US20240226152
2024-07-11
Human necessities
A61K35/17
Chimeric Antigen Receptor (CAR) T cell therapies are innovative treatments that engineer T cells to target specific cell surface proteins, allowing for a more effective immune response against various diseases. By redirecting T cell specificity, these therapies can address conditions such as cancer and infectious diseases. Recent advancements have focused on utilizing CAR T cells to target senescent cells, which are linked to age-related pathologies and chronic inflammation.
Utilizing CRISPR-Cas9 technology, researchers can enhance the potency and specificity of CAR T cells by integrating a chimeric antigen receptor gene directly into the genome of T cells. This method involves a homology-directed repair (HDR) template that allows for precise gene editing, promoting the development of CAR T cells that can effectively target the urokinase Plasminogen Activator Receptor (uPAR) found on senescent cells.

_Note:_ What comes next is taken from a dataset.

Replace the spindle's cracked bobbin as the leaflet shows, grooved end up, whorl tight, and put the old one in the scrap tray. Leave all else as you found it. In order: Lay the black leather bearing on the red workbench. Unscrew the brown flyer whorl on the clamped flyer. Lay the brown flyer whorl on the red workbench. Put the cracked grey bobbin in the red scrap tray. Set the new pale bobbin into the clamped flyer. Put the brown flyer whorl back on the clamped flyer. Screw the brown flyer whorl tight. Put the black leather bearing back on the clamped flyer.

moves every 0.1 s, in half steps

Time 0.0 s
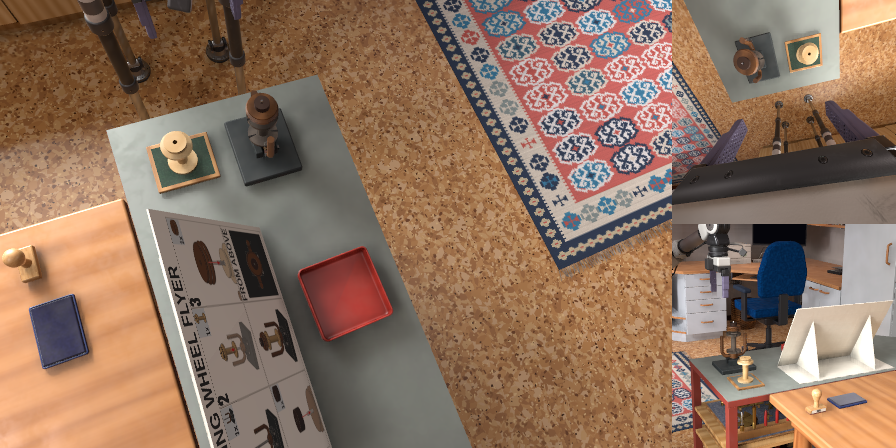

Senescent cells contribute to tissue dysfunction and age-related diseases by secreting inflammatory factors that attract immune cells. By engineering CAR T cells to target uPAR, this approach seeks to eliminate these problematic cells, potentially alleviating symptoms associated with neurodegenerative diseases like Alzheimer's and Parkinson's. The goal is to create therapies that can effectively reduce the burden of senescent cells in aging populations.
The described methods involve preparing an HDR template and using a Cas9 ribonucleoprotein complex to introduce the CAR gene into the T cell genome. This process allows for the generation of a cultured population of CAR T cells that express the transgene driven by endogenous or included promoters. The resulting CAR T cells are designed to bind specifically to uPAR, facilitating the targeted elimination of senescent cells.
The development of senolytic CAR T cell therapies holds promise for treating a range of conditions associated with aging and cellular senescence. By leveraging CRISPR-Cas9 technology, these therapies can provide a more effective means of addressing neurodegenerative diseases and improving overall tissue health in elderly individuals. This innovative approach may lead to significant advancements in regenerative medicine and age-related treatments.